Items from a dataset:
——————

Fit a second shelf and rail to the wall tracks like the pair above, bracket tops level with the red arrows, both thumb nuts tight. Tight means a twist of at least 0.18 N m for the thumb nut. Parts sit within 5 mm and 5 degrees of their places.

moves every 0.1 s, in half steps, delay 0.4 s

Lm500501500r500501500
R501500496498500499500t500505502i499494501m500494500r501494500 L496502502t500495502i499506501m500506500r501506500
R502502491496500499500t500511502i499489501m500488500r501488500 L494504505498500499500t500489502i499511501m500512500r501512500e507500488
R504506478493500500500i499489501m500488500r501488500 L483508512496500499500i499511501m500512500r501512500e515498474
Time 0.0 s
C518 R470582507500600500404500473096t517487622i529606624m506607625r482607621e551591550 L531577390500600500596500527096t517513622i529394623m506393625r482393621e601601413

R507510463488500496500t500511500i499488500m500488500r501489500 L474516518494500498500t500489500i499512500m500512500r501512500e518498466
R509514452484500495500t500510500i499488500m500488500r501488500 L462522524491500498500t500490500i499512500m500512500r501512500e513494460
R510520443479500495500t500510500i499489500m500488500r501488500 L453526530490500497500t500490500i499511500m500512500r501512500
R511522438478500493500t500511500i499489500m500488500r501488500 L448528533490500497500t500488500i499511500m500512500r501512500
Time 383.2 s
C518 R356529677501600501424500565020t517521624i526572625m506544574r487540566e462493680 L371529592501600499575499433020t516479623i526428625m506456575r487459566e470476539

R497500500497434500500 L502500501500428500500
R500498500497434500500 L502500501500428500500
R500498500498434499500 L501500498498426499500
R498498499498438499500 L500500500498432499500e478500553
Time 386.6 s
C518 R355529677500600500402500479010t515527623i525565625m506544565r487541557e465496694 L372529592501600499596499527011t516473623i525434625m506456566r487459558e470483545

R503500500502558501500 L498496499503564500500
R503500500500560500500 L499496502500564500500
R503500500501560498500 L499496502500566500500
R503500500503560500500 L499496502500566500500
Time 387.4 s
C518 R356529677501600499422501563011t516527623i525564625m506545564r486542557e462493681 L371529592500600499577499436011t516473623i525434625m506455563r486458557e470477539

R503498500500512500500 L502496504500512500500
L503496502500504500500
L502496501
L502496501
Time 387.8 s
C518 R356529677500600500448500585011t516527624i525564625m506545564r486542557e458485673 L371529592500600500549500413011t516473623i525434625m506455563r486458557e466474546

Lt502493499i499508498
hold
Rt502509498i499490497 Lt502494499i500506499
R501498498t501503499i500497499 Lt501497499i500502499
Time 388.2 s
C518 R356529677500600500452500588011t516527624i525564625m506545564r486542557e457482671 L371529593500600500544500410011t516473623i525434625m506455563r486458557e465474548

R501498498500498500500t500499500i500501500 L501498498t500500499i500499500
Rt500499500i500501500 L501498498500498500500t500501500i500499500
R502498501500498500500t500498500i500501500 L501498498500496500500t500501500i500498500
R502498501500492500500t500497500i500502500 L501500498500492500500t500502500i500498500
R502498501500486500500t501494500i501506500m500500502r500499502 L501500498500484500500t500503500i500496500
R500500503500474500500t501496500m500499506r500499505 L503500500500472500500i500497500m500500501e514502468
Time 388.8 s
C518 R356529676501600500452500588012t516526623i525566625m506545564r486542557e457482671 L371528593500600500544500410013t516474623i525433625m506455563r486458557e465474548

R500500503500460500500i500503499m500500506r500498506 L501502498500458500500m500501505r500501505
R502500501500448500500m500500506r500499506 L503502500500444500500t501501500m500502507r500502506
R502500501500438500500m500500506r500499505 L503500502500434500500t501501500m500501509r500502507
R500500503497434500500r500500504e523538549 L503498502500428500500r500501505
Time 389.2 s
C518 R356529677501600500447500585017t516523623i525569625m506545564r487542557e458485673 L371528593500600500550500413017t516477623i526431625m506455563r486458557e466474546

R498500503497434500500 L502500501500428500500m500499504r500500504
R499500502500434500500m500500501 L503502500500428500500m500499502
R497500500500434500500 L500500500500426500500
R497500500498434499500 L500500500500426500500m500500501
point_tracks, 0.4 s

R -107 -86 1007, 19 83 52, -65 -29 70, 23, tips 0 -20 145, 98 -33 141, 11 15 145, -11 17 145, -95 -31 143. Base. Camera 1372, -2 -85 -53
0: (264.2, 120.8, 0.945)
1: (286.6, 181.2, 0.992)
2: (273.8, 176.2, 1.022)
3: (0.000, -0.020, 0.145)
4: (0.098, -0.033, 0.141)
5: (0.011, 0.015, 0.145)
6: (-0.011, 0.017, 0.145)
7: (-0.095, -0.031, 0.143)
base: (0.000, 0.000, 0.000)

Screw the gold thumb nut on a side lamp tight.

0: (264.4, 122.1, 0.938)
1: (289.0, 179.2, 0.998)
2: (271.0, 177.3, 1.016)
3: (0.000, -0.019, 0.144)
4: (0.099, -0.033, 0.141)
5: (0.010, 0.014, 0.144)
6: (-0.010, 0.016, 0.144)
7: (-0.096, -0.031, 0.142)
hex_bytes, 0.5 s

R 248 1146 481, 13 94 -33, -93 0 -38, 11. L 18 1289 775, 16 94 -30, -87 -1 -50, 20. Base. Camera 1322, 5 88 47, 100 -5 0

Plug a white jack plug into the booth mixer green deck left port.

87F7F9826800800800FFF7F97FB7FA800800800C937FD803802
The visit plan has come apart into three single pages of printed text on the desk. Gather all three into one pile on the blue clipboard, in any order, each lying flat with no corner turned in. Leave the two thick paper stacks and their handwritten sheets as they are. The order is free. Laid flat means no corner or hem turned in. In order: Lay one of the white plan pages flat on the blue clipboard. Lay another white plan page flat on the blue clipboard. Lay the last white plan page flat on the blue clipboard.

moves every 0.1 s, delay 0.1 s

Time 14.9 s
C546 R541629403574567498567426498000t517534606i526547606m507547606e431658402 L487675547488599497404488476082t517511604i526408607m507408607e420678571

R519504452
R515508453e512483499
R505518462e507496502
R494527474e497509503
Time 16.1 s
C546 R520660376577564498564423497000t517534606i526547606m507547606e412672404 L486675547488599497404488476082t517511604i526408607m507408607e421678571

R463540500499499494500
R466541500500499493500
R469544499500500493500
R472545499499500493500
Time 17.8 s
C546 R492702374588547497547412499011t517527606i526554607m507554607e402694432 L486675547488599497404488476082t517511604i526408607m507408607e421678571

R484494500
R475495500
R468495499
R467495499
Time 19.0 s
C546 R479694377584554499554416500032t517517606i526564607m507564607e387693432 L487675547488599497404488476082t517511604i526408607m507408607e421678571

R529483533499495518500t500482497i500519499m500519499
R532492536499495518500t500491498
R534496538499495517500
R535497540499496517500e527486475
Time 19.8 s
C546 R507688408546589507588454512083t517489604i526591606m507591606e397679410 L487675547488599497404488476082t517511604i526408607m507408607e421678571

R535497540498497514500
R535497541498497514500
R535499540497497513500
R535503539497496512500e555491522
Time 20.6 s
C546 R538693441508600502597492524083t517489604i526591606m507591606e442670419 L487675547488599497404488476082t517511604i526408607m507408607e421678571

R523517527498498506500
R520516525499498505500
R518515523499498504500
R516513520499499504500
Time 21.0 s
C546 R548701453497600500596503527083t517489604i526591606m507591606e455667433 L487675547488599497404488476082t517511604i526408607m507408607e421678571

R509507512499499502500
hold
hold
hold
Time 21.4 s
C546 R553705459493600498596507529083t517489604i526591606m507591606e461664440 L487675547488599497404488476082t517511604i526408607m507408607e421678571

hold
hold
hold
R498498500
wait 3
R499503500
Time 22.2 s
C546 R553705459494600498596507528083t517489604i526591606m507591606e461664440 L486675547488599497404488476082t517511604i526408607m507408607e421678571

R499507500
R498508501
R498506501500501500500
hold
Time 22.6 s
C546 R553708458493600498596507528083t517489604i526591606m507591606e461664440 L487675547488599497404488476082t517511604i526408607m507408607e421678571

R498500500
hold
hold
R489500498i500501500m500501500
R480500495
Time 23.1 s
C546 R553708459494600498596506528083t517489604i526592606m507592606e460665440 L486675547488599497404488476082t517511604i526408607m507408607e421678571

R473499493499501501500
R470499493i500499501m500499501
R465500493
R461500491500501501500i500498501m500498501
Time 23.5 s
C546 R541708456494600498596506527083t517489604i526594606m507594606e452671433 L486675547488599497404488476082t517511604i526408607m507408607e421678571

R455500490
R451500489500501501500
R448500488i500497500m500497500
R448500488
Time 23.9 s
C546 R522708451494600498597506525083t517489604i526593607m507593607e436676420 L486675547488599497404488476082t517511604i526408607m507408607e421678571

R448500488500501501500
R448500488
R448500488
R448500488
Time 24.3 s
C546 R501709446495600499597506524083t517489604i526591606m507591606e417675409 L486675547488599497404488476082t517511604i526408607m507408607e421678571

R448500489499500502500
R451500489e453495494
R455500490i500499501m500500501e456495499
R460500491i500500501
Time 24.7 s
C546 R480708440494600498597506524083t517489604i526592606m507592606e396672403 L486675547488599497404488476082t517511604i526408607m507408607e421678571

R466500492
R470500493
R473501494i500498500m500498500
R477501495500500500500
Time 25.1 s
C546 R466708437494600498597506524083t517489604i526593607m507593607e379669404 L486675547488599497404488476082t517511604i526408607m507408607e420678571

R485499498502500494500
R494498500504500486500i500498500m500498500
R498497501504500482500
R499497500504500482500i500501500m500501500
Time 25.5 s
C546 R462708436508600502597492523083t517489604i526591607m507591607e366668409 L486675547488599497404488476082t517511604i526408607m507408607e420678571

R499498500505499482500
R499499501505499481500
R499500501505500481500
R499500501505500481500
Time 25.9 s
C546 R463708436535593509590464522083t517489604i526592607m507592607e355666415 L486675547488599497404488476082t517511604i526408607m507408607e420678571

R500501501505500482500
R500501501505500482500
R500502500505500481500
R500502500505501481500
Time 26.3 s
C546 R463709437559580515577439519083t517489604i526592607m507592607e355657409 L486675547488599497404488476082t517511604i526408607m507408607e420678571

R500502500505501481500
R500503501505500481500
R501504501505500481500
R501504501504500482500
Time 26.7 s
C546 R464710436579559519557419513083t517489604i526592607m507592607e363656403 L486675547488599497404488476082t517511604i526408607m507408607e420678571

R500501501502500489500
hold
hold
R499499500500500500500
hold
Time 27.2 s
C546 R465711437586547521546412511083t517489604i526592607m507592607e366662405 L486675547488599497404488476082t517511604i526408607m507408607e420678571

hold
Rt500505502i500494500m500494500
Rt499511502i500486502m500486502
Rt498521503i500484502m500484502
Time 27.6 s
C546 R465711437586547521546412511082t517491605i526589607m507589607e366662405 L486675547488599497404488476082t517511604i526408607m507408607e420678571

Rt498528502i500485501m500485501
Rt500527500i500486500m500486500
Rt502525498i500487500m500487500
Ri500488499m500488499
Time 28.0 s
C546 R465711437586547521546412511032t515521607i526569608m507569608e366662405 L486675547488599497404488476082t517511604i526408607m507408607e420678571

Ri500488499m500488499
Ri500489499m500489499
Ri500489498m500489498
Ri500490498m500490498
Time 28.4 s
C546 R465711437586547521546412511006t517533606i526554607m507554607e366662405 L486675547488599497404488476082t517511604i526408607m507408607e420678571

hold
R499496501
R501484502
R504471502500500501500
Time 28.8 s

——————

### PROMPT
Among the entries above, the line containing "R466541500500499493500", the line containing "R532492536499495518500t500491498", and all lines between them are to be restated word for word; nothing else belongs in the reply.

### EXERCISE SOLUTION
R466541500500499493500
R469544499500500493500
R472545499499500493500
Time 17.8 s
C546 R492702374588547497547412499011t517527606i526554607m507554607e402694432 L486675547488599497404488476082t517511604i526408607m507408607e421678571

R484494500
R475495500
R468495499
R467495499
Time 19.0 s
C546 R479694377584554499554416500032t517517606i526564607m507564607e387693432 L487675547488599497404488476082t517511604i526408607m507408607e421678571

R529483533499495518500t500482497i500519499m500519499
R532492536499495518500t500491498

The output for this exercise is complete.